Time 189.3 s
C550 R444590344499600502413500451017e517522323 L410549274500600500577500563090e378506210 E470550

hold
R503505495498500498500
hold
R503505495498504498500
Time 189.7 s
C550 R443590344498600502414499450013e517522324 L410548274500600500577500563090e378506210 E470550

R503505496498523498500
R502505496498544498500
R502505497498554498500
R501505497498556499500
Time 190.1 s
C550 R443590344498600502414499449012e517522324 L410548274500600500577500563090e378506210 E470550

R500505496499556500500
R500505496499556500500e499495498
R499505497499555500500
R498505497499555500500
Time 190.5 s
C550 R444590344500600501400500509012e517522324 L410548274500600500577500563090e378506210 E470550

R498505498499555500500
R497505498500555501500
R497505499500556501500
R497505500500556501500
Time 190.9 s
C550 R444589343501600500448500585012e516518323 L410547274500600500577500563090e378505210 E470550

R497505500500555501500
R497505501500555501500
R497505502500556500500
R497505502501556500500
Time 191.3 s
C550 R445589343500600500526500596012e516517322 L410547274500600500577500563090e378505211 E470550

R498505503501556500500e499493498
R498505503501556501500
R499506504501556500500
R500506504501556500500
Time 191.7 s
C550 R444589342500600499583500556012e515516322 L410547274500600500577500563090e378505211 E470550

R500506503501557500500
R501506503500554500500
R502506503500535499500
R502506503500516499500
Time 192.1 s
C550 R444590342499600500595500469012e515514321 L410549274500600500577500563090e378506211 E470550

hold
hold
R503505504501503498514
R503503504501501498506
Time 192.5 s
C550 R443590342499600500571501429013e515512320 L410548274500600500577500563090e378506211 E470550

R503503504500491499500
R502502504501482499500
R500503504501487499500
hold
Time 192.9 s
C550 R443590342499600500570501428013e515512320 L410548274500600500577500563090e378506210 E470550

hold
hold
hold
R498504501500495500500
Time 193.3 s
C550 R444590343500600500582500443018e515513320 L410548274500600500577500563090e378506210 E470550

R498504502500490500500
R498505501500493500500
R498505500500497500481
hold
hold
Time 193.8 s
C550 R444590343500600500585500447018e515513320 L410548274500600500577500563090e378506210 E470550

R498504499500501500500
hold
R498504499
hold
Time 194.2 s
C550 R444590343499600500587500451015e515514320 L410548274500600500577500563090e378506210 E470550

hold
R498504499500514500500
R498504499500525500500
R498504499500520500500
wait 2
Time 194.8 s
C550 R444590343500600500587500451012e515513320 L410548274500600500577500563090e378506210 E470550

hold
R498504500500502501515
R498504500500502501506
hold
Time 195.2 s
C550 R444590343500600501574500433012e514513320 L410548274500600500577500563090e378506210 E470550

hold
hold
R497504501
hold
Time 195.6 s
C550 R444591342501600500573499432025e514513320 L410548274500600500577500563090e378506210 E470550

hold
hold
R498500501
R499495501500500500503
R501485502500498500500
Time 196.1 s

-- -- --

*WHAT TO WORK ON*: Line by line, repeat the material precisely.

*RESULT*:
Time 189.3 s
C550 R444590344499600502413500451017e517522323 L410549274500600500577500563090e378506210 E470550

hold
R503505495498500498500
hold
R503505495498504498500
Time 189.7 s
C550 R443590344498600502414499450013e517522324 L410548274500600500577500563090e378506210 E470550

R503505496498523498500
R502505496498544498500
R502505497498554498500
R501505497498556499500
Time 190.1 s
C550 R443590344498600502414499449012e517522324 L410548274500600500577500563090e378506210 E470550

R500505496499556500500
R500505496499556500500e499495498
R499505497499555500500
R498505497499555500500
Time 190.5 s
C550 R444590344500600501400500509012e517522324 L410548274500600500577500563090e378506210 E470550

R498505498499555500500
R497505498500555501500
R497505499500556501500
R497505500500556501500
Time 190.9 s
C550 R444589343501600500448500585012e516518323 L410547274500600500577500563090e378505210 E470550

R497505500500555501500
R497505501500555501500
R497505502500556500500
R497505502501556500500
Time 191.3 s
C550 R445589343500600500526500596012e516517322 L410547274500600500577500563090e378505211 E470550

R498505503501556500500e499493498
R498505503501556501500
R499506504501556500500
R500506504501556500500
Time 191.7 s
C550 R444589342500600499583500556012e515516322 L410547274500600500577500563090e378505211 E470550

R500506503501557500500
R501506503500554500500
R502506503500535499500
R502506503500516499500
Time 192.1 s
C550 R444590342499600500595500469012e515514321 L410549274500600500577500563090e378506211 E470550

hold
hold
R503505504501503498514
R503503504501501498506
Time 192.5 s
C550 R443590342499600500571501429013e515512320 L410548274500600500577500563090e378506211 E470550

R503503504500491499500
R502502504501482499500
R500503504501487499500
hold
Time 192.9 s
C550 R443590342499600500570501428013e515512320 L410548274500600500577500563090e378506210 E470550

hold
hold
hold
R498504501500495500500
Time 193.3 s
C550 R444590343500600500582500443018e515513320 L410548274500600500577500563090e378506210 E470550

R498504502500490500500
R498505501500493500500
R498505500500497500481
hold
hold
Time 193.8 s
C550 R444590343500600500585500447018e515513320 L410548274500600500577500563090e378506210 E470550

R498504499500501500500
hold
R498504499
hold
Time 194.2 s
C550 R444590343499600500587500451015e515514320 L410548274500600500577500563090e378506210 E470550

hold
R498504499500514500500
R498504499500525500500
R498504499500520500500
wait 2
Time 194.8 s
C550 R444590343500600500587500451012e515513320 L410548274500600500577500563090e378506210 E470550

hold
R498504500500502501515
R498504500500502501506
hold
Time 195.2 s
C550 R444590343500600501574500433012e514513320 L410548274500600500577500563090e378506210 E470550

hold
hold
R497504501
hold
Time 195.6 s
C550 R444591342501600500573499432025e514513320 L410548274500600500577500563090e378506210 E470550

hold
hold
R498500501
R499495501500500500503
R501485502500498500500
Time 196.1 s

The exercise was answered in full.